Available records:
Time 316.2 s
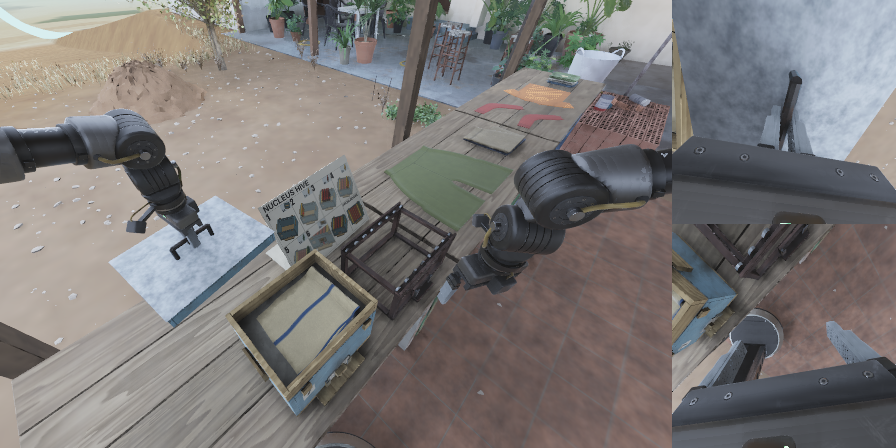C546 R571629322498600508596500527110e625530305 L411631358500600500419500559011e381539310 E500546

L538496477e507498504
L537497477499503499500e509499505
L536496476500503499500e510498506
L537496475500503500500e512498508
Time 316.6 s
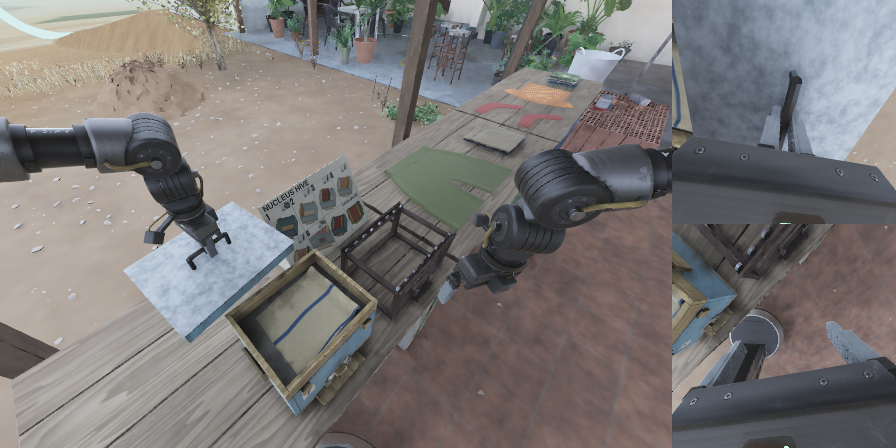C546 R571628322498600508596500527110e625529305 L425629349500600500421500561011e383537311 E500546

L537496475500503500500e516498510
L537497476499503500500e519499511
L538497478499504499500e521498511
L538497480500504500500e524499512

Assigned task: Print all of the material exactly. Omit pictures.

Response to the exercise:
Time 316.2 s
C546 R571629322498600508596500527110e625530305 L411631358500600500419500559011e381539310 E500546

L538496477e507498504
L537497477499503499500e509499505
L536496476500503499500e510498506
L537496475500503500500e512498508
Time 316.6 s
C546 R571628322498600508596500527110e625529305 L425629349500600500421500561011e383537311 E500546

L537496475500503500500e516498510
L537497476499503500500e519499511
L538497478499504499500e521498511
L538497480500504500500e524499512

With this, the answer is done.